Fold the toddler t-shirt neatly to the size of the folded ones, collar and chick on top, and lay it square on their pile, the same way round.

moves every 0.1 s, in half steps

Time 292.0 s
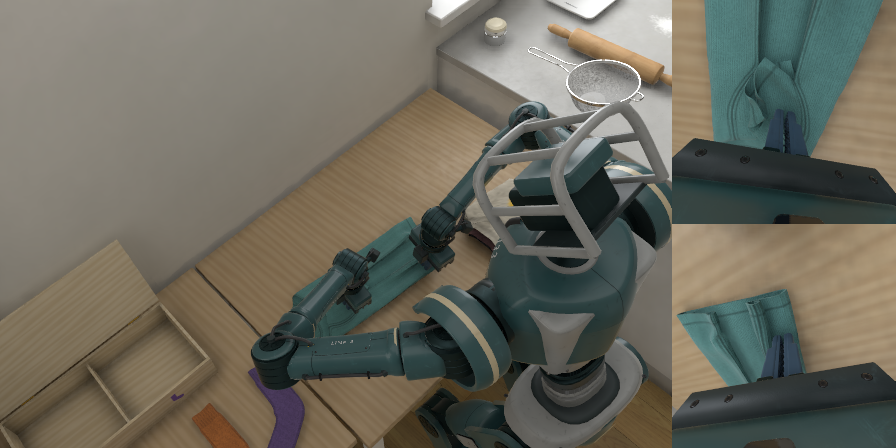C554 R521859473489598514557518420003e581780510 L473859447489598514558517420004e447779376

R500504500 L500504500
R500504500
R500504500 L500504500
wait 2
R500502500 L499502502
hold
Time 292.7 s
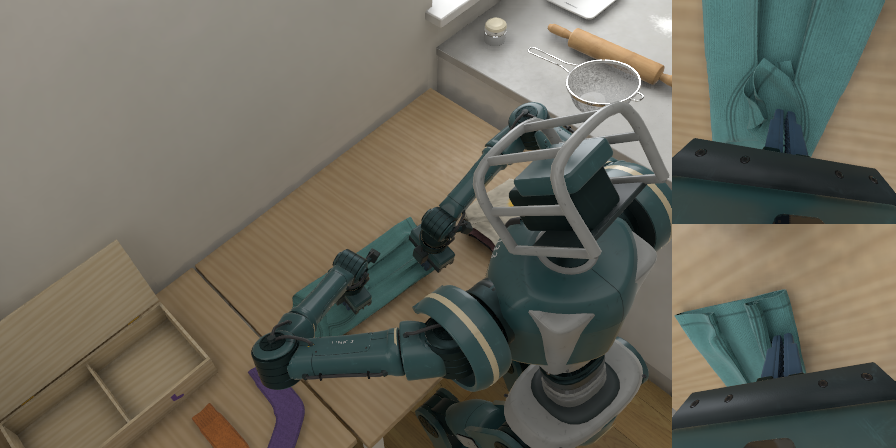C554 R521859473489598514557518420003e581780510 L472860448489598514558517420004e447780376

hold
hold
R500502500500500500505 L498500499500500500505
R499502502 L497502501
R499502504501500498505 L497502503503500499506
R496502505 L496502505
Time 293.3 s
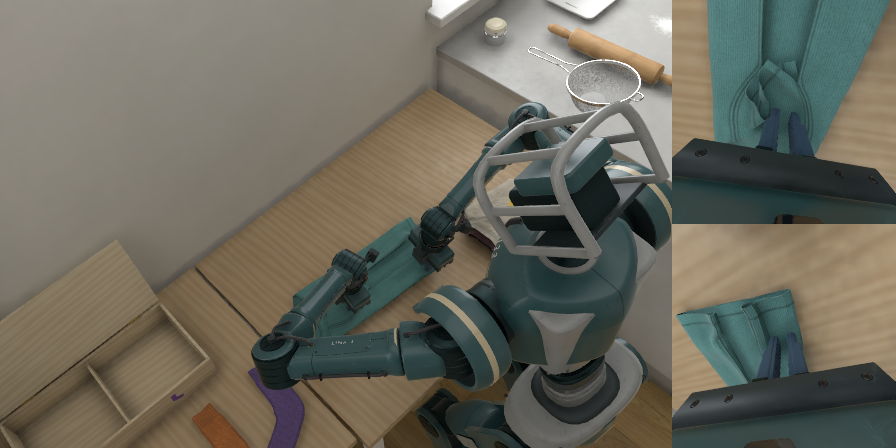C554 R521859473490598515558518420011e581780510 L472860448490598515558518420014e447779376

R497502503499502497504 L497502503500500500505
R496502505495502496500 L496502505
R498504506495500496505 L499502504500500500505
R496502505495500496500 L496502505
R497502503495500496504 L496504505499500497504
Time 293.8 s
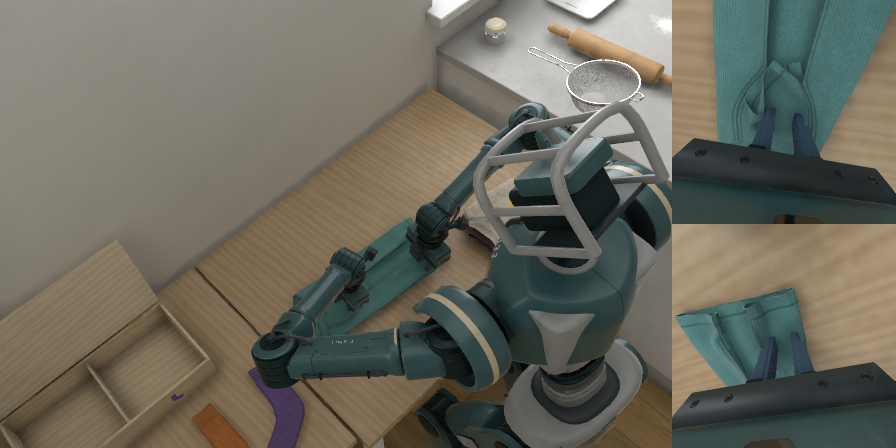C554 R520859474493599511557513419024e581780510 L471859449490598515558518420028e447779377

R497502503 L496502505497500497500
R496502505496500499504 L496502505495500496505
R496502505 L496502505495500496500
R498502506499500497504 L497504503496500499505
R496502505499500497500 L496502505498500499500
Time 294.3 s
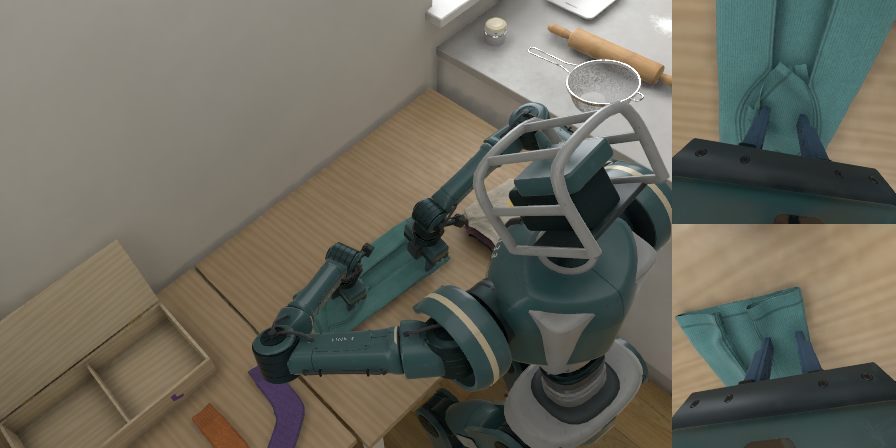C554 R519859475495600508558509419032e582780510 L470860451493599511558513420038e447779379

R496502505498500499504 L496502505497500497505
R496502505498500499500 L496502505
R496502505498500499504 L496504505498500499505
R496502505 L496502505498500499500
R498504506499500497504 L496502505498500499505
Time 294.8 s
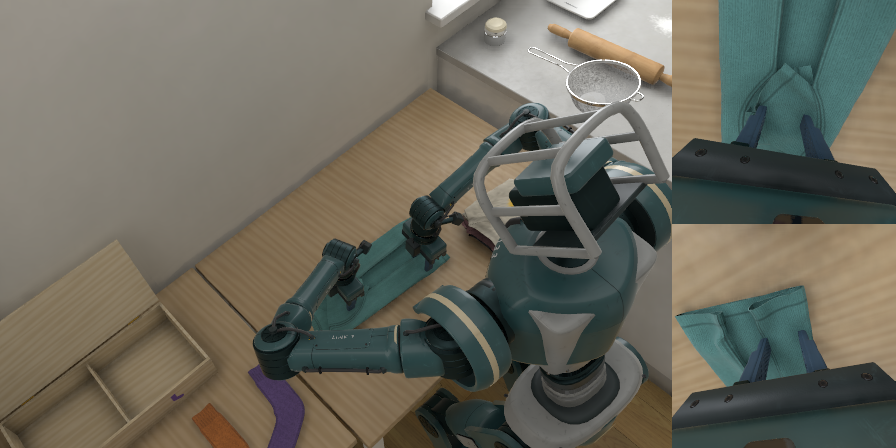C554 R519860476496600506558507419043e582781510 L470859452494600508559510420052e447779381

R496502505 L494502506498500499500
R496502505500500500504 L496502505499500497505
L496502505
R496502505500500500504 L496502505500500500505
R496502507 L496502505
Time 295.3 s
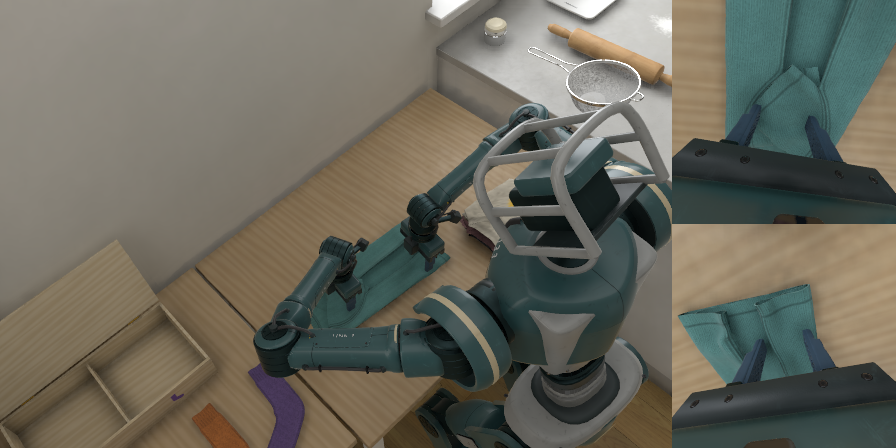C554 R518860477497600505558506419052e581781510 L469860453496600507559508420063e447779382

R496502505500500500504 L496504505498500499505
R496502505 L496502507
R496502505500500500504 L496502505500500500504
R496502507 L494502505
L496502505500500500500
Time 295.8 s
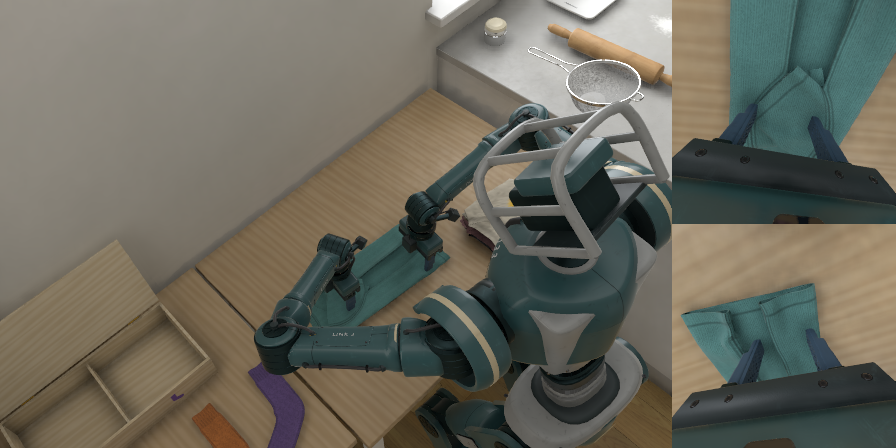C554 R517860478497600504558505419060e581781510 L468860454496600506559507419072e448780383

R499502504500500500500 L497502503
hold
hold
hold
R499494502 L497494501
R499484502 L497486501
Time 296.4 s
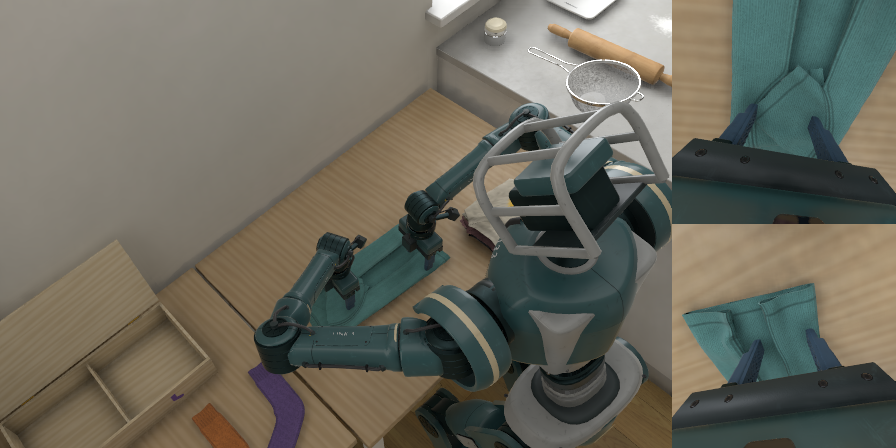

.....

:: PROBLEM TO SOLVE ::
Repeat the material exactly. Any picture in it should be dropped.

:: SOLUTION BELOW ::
Fold the toddler t-shirt neatly to the size of the folded ones, collar and chick on top, and lay it square on their pile, the same way round.

moves every 0.1 s, in half steps

Time 292.0 s
C554 R521859473489598514557518420003e581780510 L473859447489598514558517420004e447779376

R500504500 L500504500
R500504500
R500504500 L500504500
wait 2
R500502500 L499502502
hold
Time 292.7 s
C554 R521859473489598514557518420003e581780510 L472860448489598514558517420004e447780376

hold
hold
R500502500500500500505 L498500499500500500505
R499502502 L497502501
R499502504501500498505 L497502503503500499506
R496502505 L496502505
Time 293.3 s
C554 R521859473490598515558518420011e581780510 L472860448490598515558518420014e447779376

R497502503499502497504 L497502503500500500505
R496502505495502496500 L496502505
R498504506495500496505 L499502504500500500505
R496502505495500496500 L496502505
R497502503495500496504 L496504505499500497504
Time 293.8 s
C554 R520859474493599511557513419024e581780510 L471859449490598515558518420028e447779377

R497502503 L496502505497500497500
R496502505496500499504 L496502505495500496505
R496502505 L496502505495500496500
R498502506499500497504 L497504503496500499505
R496502505499500497500 L496502505498500499500
Time 294.3 s
C554 R519859475495600508558509419032e582780510 L470860451493599511558513420038e447779379

R496502505498500499504 L496502505497500497505
R496502505498500499500 L496502505
R496502505498500499504 L496504505498500499505
R496502505 L496502505498500499500
R498504506499500497504 L496502505498500499505
Time 294.8 s
C554 R519860476496600506558507419043e582781510 L470859452494600508559510420052e447779381

R496502505 L494502506498500499500
R496502505500500500504 L496502505499500497505
L496502505
R496502505500500500504 L496502505500500500505
R496502507 L496502505
Time 295.3 s
C554 R518860477497600505558506419052e581781510 L469860453496600507559508420063e447779382

R496502505500500500504 L496504505498500499505
R496502505 L496502507
R496502505500500500504 L496502505500500500504
R496502507 L494502505
L496502505500500500500
Time 295.8 s
C554 R517860478497600504558505419060e581781510 L468860454496600506559507419072e448780383

R499502504500500500500 L497502503
hold
hold
hold
R499494502 L497494501
R499484502 L497486501
Time 296.4 s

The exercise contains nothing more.